И тотчас же, вспугнутая соображением, что из противоположного дома могут
Она засмеялась, как смеялась девочкой лихой проделке. Зябко ежась, она влезла под одеяло, и почти тотчас же захлестнуло ее сном. Засыпая все еще смеялась, тихо и непонятно. – Сокровеннее всех тайн небесных нетронутой девушки ночной смех.
XIII. Дудин кричит.
Дымное, неспокойное небо, славшее неслышный дождь, ныне бесстрастно и ровно: поздняя осень.
Осенью закисало Зарядье, – так закисает в забытой плошке творог. Просыревшие насквозь, соединялись запахи в тесные клубки, плодились и размножались, а все вместе пахли щенком, обсыхающим у огня. В низине Зарядье стоит, и со всех окружающих высот бежит сюда жидкая осенняя грязь. Воздух дрябнет, известка размокает, сизыми подтеками украшается желто-розовый дом. И даже странно, как не потонул в таком топком месте городовик Басов за те сорок лет, которые простоял он в корне Зарядской тишины.
Зимним уныньем веет отовсюду, но не нарушен им бег махового Зарядского колеса. С утра Ванька открывает лавку, а Семен с подоткнутым фартуком отправляется за свою конторку. Зосима Васильича тронула проседь за последний год, и сам он пополнел: так оплывает догорающая свеча. Сквозь запотевшие окна видно Сене: пирожник Никита Баринов проплыл мимо с двухпудовым лотком на голове, пирогами на потребу торгового верха. А Чигурин, человек незначительный в сравненьи с Бариновым, потчует со своего угла прохожих круглым луковым блинком: сыты будут прохожие – сыта будет и жена его, Чигуриха, и семеро голодных чигурят.

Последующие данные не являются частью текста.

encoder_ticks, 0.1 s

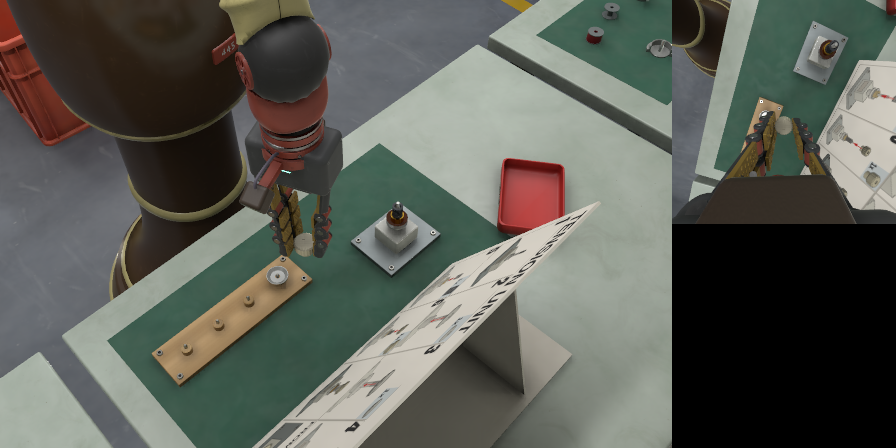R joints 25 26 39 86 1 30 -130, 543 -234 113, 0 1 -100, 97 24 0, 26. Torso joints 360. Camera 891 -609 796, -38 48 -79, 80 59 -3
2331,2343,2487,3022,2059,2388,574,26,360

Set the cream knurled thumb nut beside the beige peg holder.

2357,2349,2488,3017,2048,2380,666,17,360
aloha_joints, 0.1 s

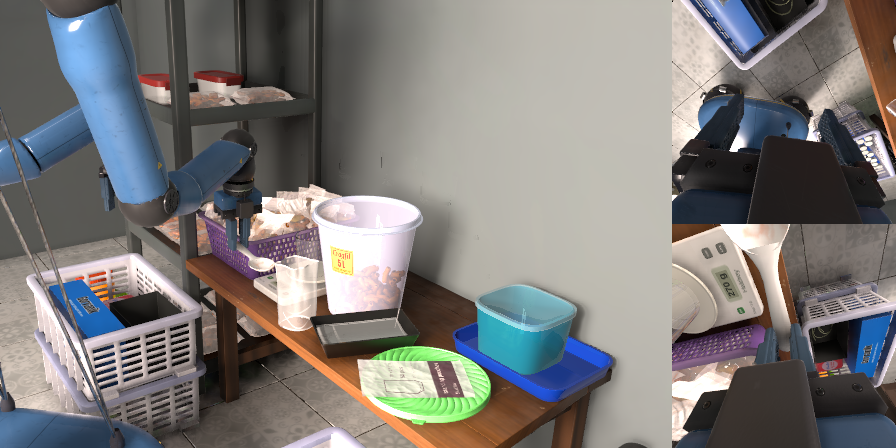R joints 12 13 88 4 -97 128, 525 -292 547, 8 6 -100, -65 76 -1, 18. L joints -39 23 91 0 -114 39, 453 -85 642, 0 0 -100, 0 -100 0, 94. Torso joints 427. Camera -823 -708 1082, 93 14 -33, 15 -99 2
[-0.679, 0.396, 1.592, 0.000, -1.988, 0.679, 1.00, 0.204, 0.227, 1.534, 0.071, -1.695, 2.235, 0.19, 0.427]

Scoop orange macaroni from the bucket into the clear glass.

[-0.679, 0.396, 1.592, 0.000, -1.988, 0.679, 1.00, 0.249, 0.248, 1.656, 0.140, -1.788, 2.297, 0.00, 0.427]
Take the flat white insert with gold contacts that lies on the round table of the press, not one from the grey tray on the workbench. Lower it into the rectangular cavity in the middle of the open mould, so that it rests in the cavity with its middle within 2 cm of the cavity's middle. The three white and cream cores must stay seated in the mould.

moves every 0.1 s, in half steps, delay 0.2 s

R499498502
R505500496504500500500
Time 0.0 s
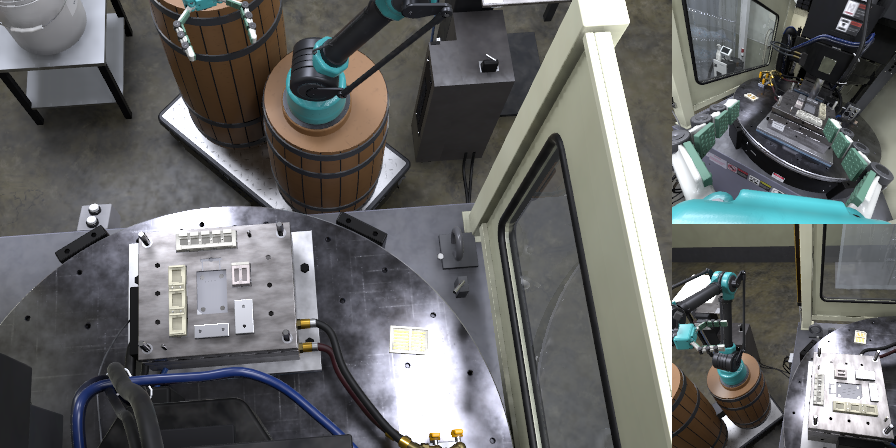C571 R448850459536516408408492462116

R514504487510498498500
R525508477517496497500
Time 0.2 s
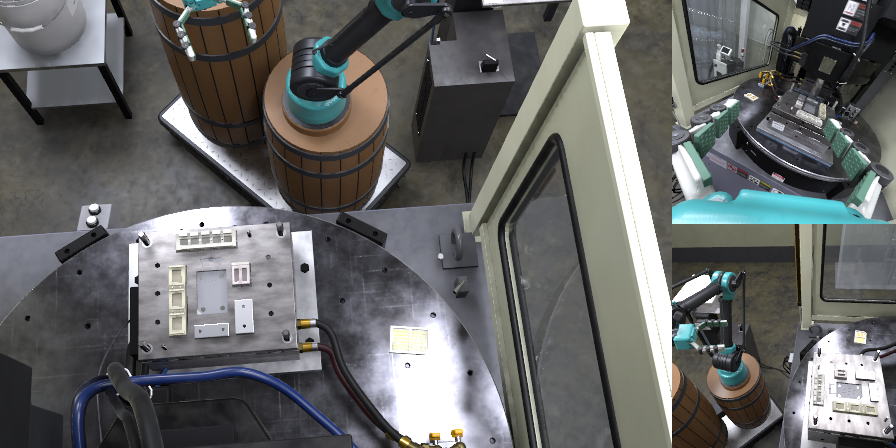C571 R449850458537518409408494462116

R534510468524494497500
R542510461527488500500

...Снаружи – все по-прежнему. И никакой, кажется, непогоде не разбавить крепкого настоя Зарядской жизни. Все тот же грош маячит смутной целью, но приступило иное время: в погоне за грошом на бег и скок променяло Зарядье свой прежний степенный шаг. Тревожно и шатко стало, – кит, на котором стояло Зарядское благополучие, закачался. Василий Андреич Бровкин, Быхаловский племянник, приехал с войны. Бросилась к нему на шею жена, а целоваться-то и нечем. Губы Василью Андреичу отстрелило немецким осколком вместе с зубами и челюстью: осталась вместо рта дырочка для манной кашки. Так и не целовались на радостях. Потом еще один приехал, полные сроки родине отслужа, Серега Хренов, Зарядский хреновщик. Как и прежде – цельный весь, больших размеров человек, а только трястись стал – безостановочно и сильно. Его, входящего, встретила на пороге мать, старушоночка, – тоже тряслась, от старости.

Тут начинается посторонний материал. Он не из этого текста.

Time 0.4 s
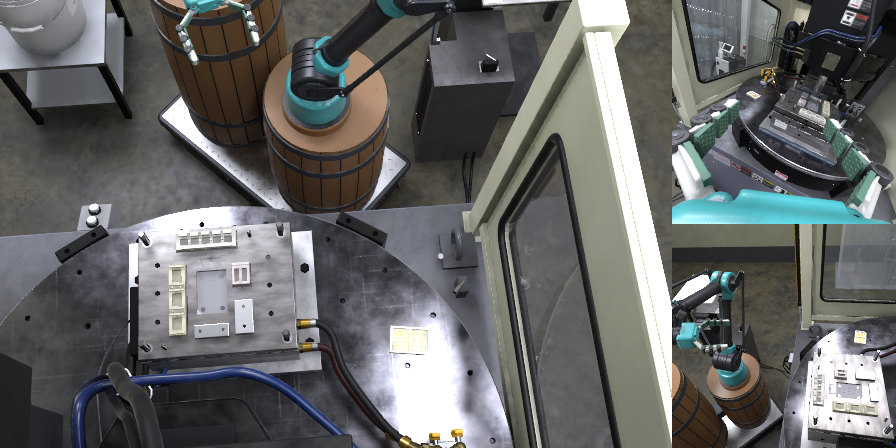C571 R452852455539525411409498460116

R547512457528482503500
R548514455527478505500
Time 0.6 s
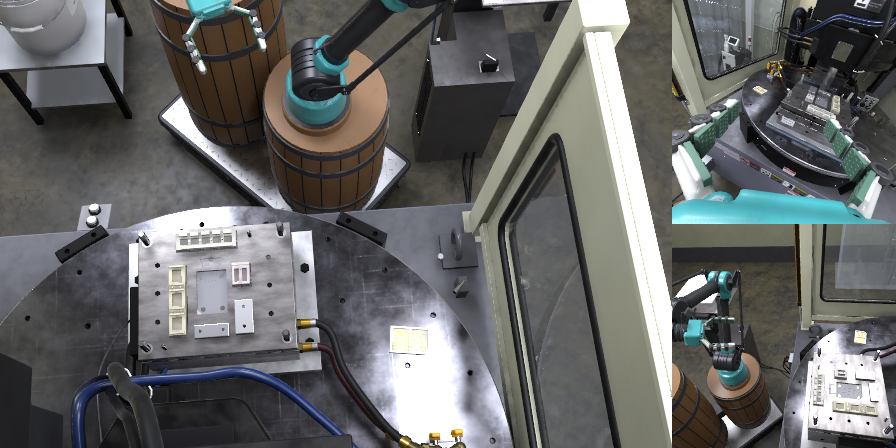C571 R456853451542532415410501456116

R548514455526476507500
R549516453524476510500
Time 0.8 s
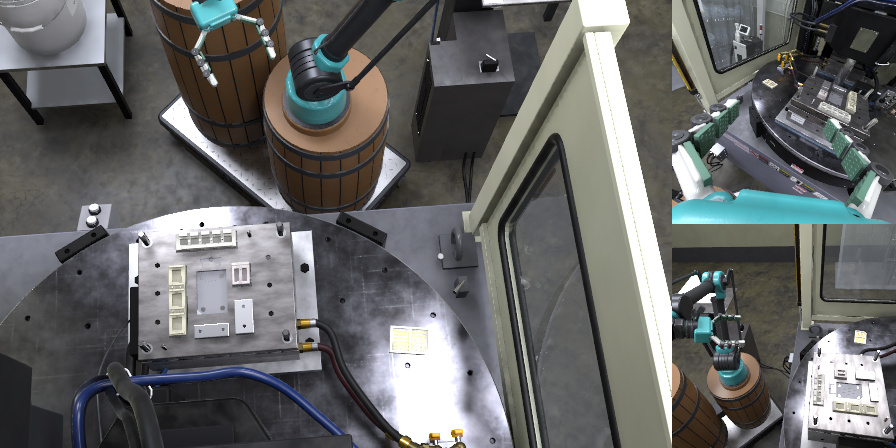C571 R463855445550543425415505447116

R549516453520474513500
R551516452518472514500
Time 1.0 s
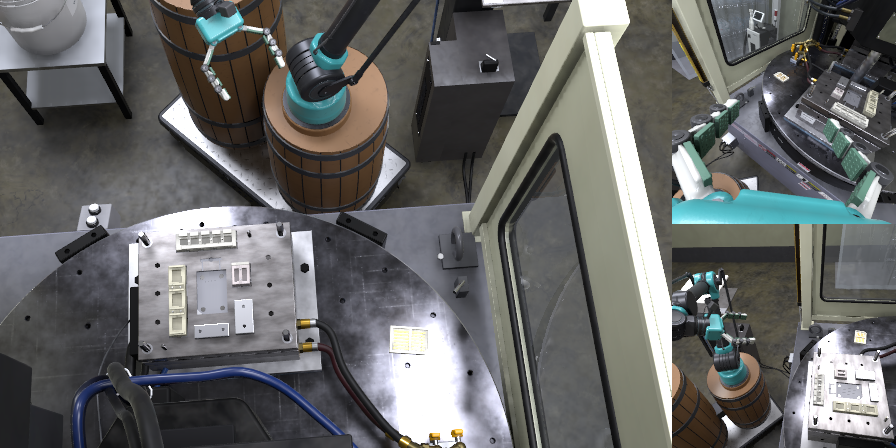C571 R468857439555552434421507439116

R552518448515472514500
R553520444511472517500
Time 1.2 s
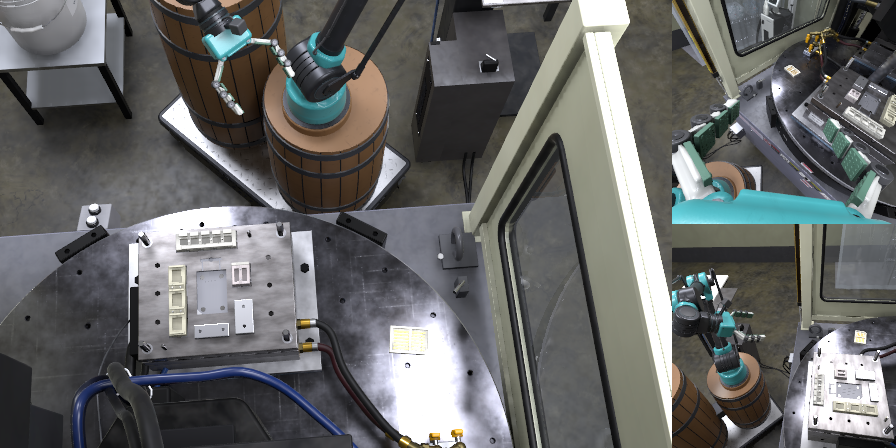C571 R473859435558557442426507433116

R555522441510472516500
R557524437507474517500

– Сережечка... – зашамкала мать, – лебедочек моей жизни, – ну, как ты?
А сын урчит всей грудью да язык показывает:
– А-а... гы-и... бя-а...
Старуха и обиделась:
– Да что ж это ты собственную мать дразнишь, стервец?.. Я тебя девять месяцев в себе носила, собой кормила... Так-то, паскудень, матери плотишь!? – Но взглянула в глаза сыну и закричала так, словно пронзили ее железом...
...Вдруг городовик Басов помер. Еще вчера покрикивал с поста, а ныне другой – высокий и егозливый встал. Всякая радость порохом стала отдавать. Кстати и винишко отменили, нечем стало скорбящему человеку душу от горя омыть.